Uniform Quantization with Midrise Quantizer


In [5]:
# Sample to 4 bit ... 16 quantization levels
w = 4

# fix x_max based on the current signal, leave some room
x_max = np.max([np.max(x), -np.min(x)])
Delta_x = x_max / (2**(w-1))


xh_uniform_midrise = np.sign(x)*Delta_x*(np.floor(np.abs(x)/Delta_x)+0.5) 

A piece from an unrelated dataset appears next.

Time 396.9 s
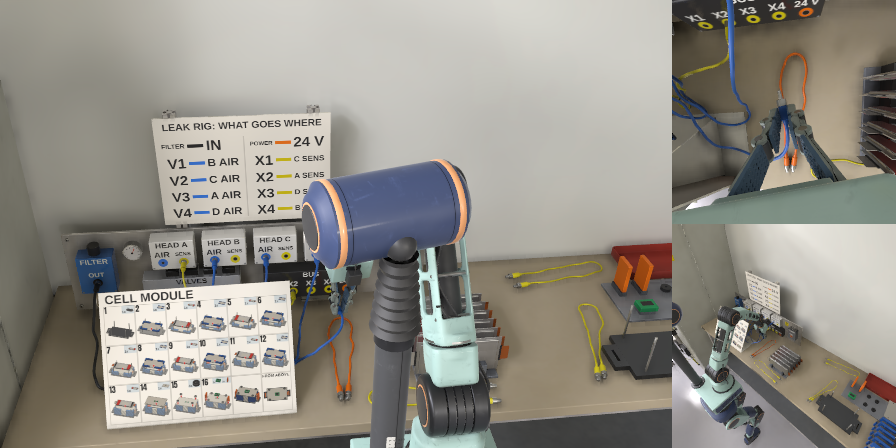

# playback quantized audio
ipd.Audio(xh_uniform_midrise, rate=sampling_rate)


Out[5]:

In [6]:
plt.figure(figsize=(14, 15))
plt.subplot(3,1,1)
librosa.display.waveplot(x, sr=sampling_rate)
plt.title('Original')
plt.ylim((-x_max*1.2,+x_max*1.2))
plt.subplot(3,1,2)
librosa.display.waveplot(xh_uniform_midrise, sr=sampling_rate)
plt.title('Quantized (midrise)')
plt.ylim((-x_max*1.2,+x_max*1.2))
plt.subplot(3,1,3)
librosa.display.waveplot(x-xh_uniform_midrise, sr=sampling_rate)
plt.title('Quantization error signal')
plt.ylim((-x_max*1.2,+x_max*1.2))


Out[6]:
(-0.38967272043228146, 0.38967272043228146)

Uniform Quantization with Midtread Quantizer


In [7]:
# fix x_max based on the current signal, leave some room
x_max = np.max(x)
Delta_x = x_max / (2**(w-1))


xh_uniform_midtread = np.sign(x)*Delta_x*np.floor(np.abs(x)/Delta_x+0.5)

# saturate
xh_max = (2**(w-1)*Delta_x - Delta_x)
xh_min = -(xh_max + Delta_x)
xh_uniform_midtread[xh_uniform_midtread >= xh_max] = xh_max
xh_uniform_midtread[xh_uniform_midtread <= xh_min] = xh_min


# playback quantized audio
ipd.Audio(xh_uniform_midtread, rate=sampling_rate)


Out[7]:

In [8]:
plt.figure(figsize=(14, 15))
plt.subplot(3,1,1)
librosa.display.waveplot(x, sr=sampling_rate)
plt.title('Original')
plt.ylim((-x_max*1.2,+x_max*1.2))
plt.subplot(3,1,2)
librosa.display.waveplot(xh_uniform_midtread, sr=sampling_rate)
plt.title('Quantized (midtread)')
plt.ylim((-x_max*1.2,+x_max*1.2))
plt.subplot(3,1,3)
librosa.display.waveplot(x-xh_uniform_midtread, sr=sampling_rate)
plt.title('Quantization error signal')
plt.ylim((-x_max*1.2,+x_max*1.2))


Out[8]:
(-0.3249498724937439, 0.3249498724937439)

Non-Uniform Quantization

Compress and expand the signal using $\mu$-law companders prior to uniform quantization with $$ g_{\mu}(x) = \mathrm{sign}(x)\frac{\ln(1+\mu|x|)}{\ln(1+\mu)} $$ and the inverse $$ g^{-1}_{\mu}(y) = \mathrm{sign}(y)\frac{1}{\mu}\left((1+\mu)^{|y|}-1\right) $$


In [15]:
def ALaw(x):
    A = 87.56
    y = np.zeros_like(x)
    idx_case1 = abs(x) <= 1/A
    idx_case2 = [not k for k in idx_case1]
    y[idx_case1] = A*x[idx_case1]/(1+np.log(A))
    y[idx_case2] = np.sign(x[idx_case2])*(1+np.log(A*np.abs(x[idx_case2])))/(1+np.log(A))
    return y

def uLaw(x):
    mu = 255
    y = np.array([np.sign(t)*np.log(1+mu*np.abs(t))/np.log(1+mu) for t in x])
    return y

def uLaw_inv(y):
    mu = 255
    x = np.array([np.sign(t)/mu*((1+mu)**(np.sign(t)*t)-1) for t in y])
    return x

In [16]:
# apply mu-law compression. First normalize signal to the range [-1,1] and then un-normalize
x_ulaw = uLaw(np.array(x)/x_max)

# quantize (attention, now input signal is in the range [-1,+1], i.e., x_max = 1)
Delta_x = 1 / (2**(w-1))
quantized = np.sign(x_ulaw)*Delta_x*(np.floor(np.abs(x_ulaw)/Delta_x)+0.5) 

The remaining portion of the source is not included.